Fue una emotiva ceremonia, que el árbitro de turno, Mateu Lahoz, castigó con una cartulina amarilla (en una muestra más de que el mundo del fútbol y el mundo arbitral son realidades paralelas, no tienen nada que ver) y que cerraba este gran homenaje del Barça ante Osasuna. El Barça suma su segundo 4-0 consecutivo, si añadimos el de Champions, con juego a ratos buenos y a ratos un tanto desesperante, por la poca intensidad y la lentitud con la que parecen emplearse los jugadores. Como en el encuentro frente al Dinamo de Kiev, a medida que llegaron los goles fue cuando fue llegando la mejoría azulgrana. Braithwaite, a trompicones, a la media hora, hizo el 1-0 tras el enésimo fallo a portería de Coutinho. Luego Griezmann, que jugó a gran nivel como segundo punta detrás del nueve, la posición que él reclama, hizo un golazo de volea inapelable y poco antes del descanso, Coutinho falló de nuevo el tercero a puerta vacía tras una mala salida del portero rival. 

El brasileño está intentando hacerse un hueco en el equipo y pone quizá más empeño que acierto. Griezmann, tras robar un balón a la defensa rojilla, le regaló el tercero y con eso se fue contento a descansar, cuando lo debería hacer preocupado por su falta de acierto. Por cierto, ese gol es tan válido, pese a la posición en fuera de juego de Griezmann, como aquel que debió subir al marcador de Messi en la Liga que se perdió en el Camp Nou ante el Atlético en 2014. La pelota que recibe el francés (repito, en fuera de juego) llega procedente de un contrario, igual que la que recibió Messi ante los rojiblancos, y por eso le habilita ¿Sabéis que el árbitros en los dos partidos era el mismo? Sí, Mateu Lahoz. Con VAR, aquella Liga que se perdió ante el Atlético sería del Barça. Que lo sepáis. En fin, quería recordarlo una vez más, porque se trataba del mismo árbitro y la misma acción, pero resuelta de distinta manera.

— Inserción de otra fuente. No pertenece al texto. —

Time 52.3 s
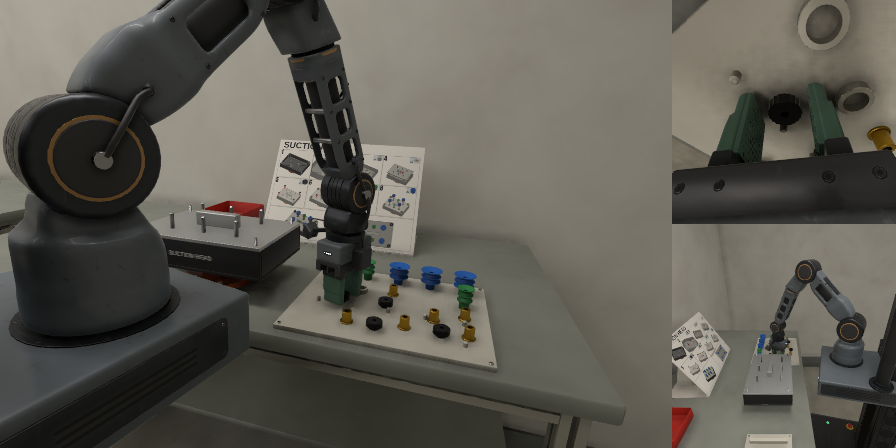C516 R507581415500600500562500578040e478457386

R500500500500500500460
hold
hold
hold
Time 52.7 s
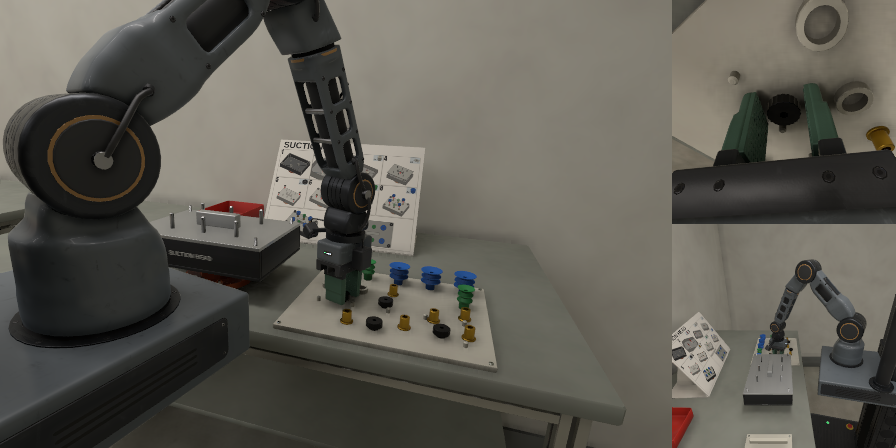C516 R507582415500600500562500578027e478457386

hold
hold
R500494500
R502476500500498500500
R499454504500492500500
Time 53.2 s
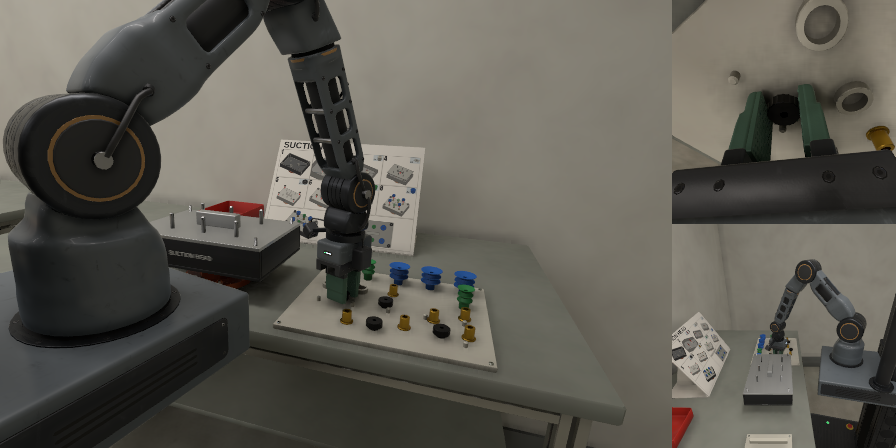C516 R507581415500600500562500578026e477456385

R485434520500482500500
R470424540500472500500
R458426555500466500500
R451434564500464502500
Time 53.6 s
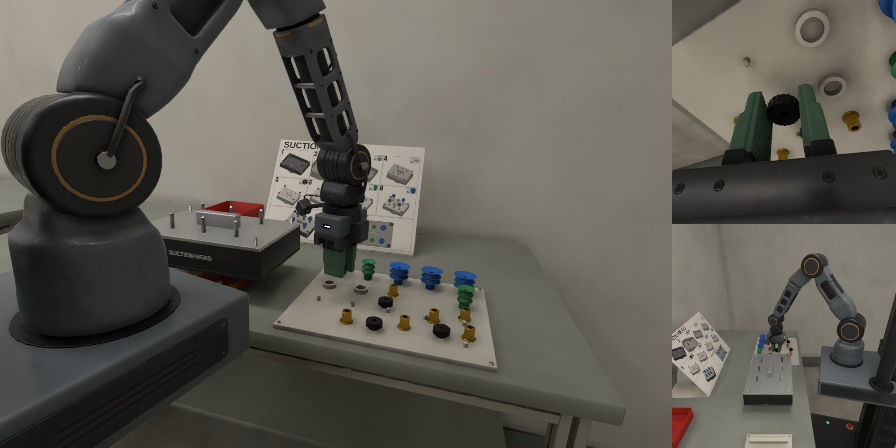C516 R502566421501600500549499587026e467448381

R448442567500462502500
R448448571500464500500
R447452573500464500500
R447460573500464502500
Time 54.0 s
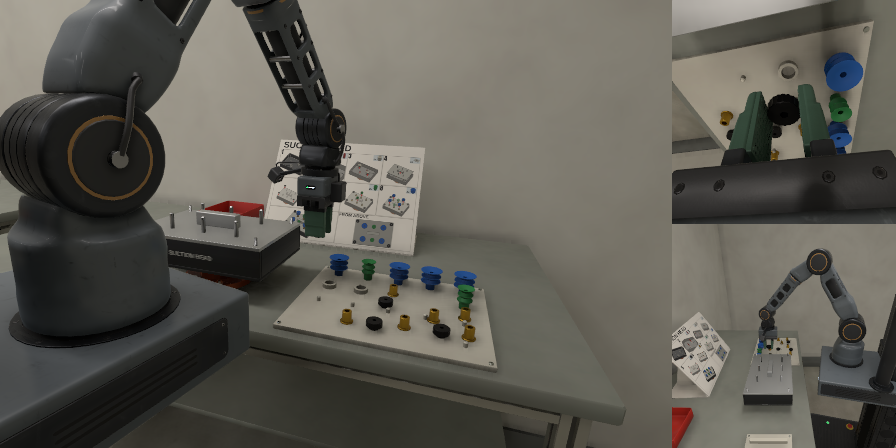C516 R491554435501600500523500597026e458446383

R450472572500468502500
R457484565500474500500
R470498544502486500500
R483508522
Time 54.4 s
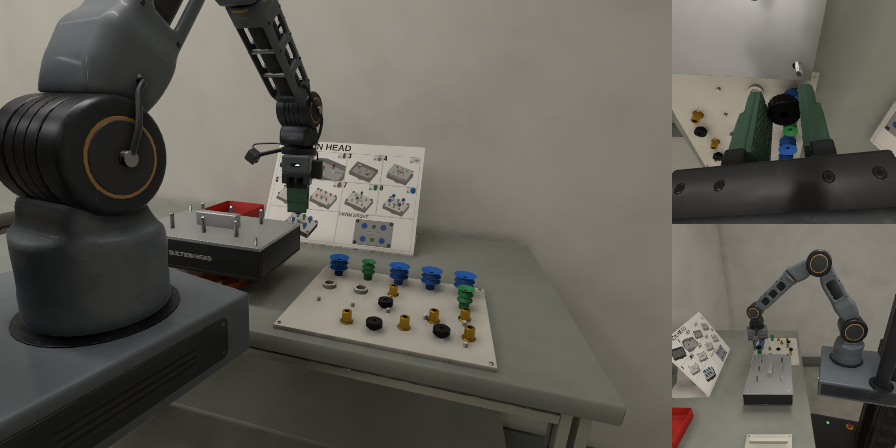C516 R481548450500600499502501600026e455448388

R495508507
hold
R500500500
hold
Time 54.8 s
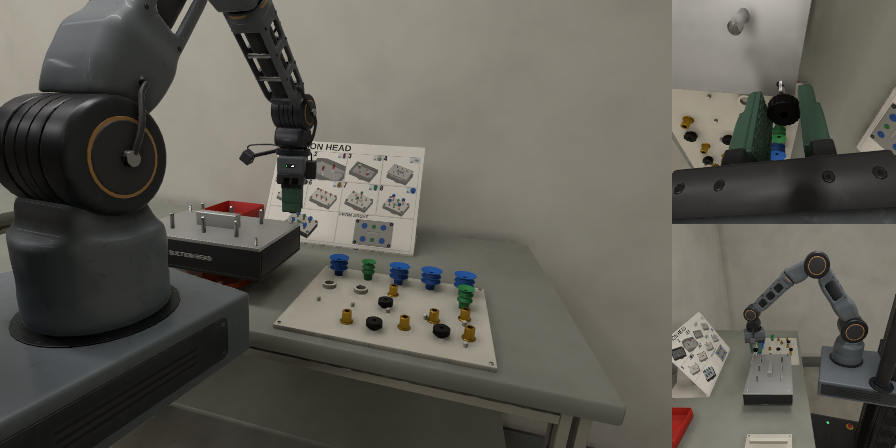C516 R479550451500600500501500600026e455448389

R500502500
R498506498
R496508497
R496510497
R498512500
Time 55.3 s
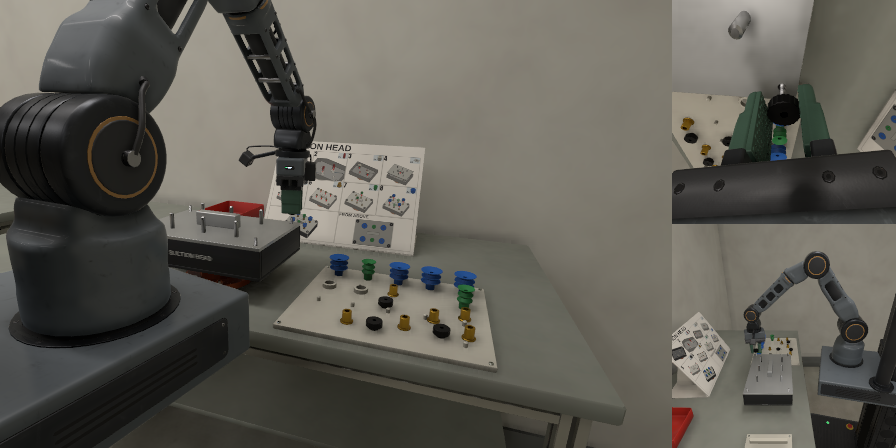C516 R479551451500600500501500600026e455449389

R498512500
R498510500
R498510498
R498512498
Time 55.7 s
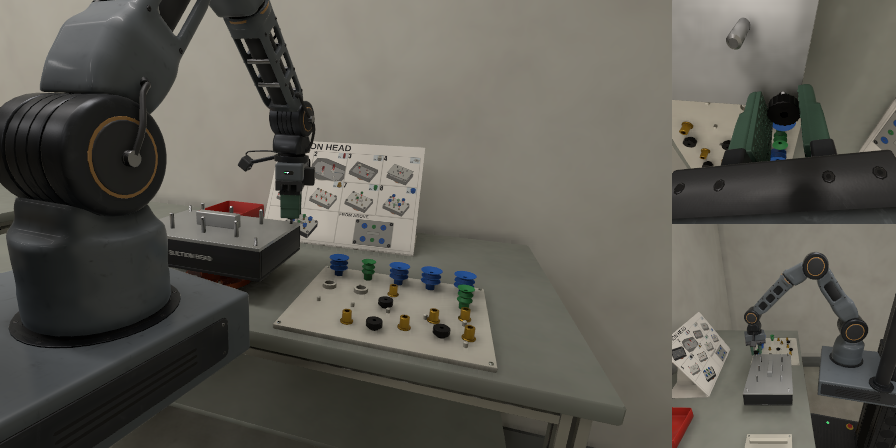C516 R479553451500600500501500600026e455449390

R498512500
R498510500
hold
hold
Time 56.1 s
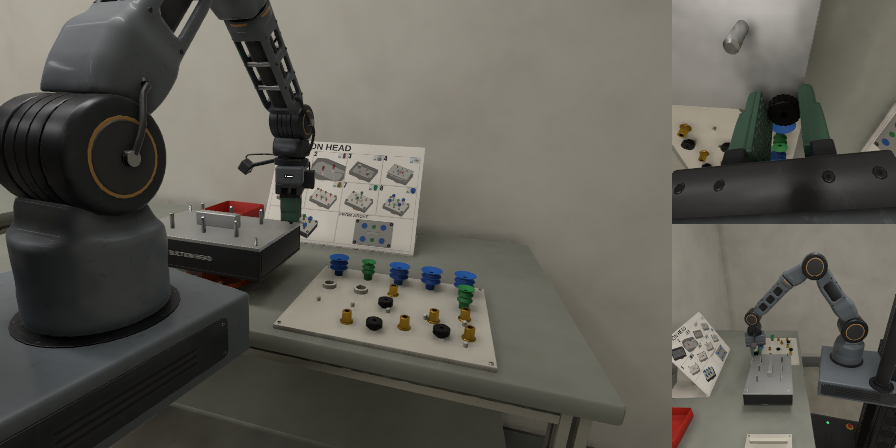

Luego salió Dembélé y también marcó, pero esta vez el VAR lo anuló por un fuera de juego de Trincao que a mí me parece incomprensible, porque esa ley se aplica cuando alguien se beneficia de su posición adelantada, pero Trincao sale por detrás de los defensas cuando se apodera de un balón sin dueño que toca por última vez en Messi. Lo que decía antes, el fútbol y los árbitros no van de la mano, sino en mundos paralelos. Lo mejor es que el triunfo permite al Barça seguir escalando posiciones en la Liga. Ahora suma 14 puntos, sólo 3 menos que el Real Madrid, que ha jugado un partido más y que perdió merecidamente contra el Alavés (1-2). De la cabeza, que lideran Real Sociedad y Atlético (ganó con mucha fortuna 0-1 en Valencia), está todavía muy lejos, pero queda mucha Liga. Para que podamos pelearla todavía harán falta algunos triunfos más triunfos seguidos. Veremos en mayo si nos alcanza con la plantilla que hay, porque en este encuentro se lesionó un nuevo central, Lenglet. El Barça acabó el partido con Junior de lateral derecho y Mingueza (segundo partido completo de titular) y De Jong en el centro de la defensa. No parece grave lo del francés, pero a este paso Koeman va a terminar por tener que vestirse de corto. Y su estado de forma, como habréis seguro apreciado, no es desde luego el más idóneo.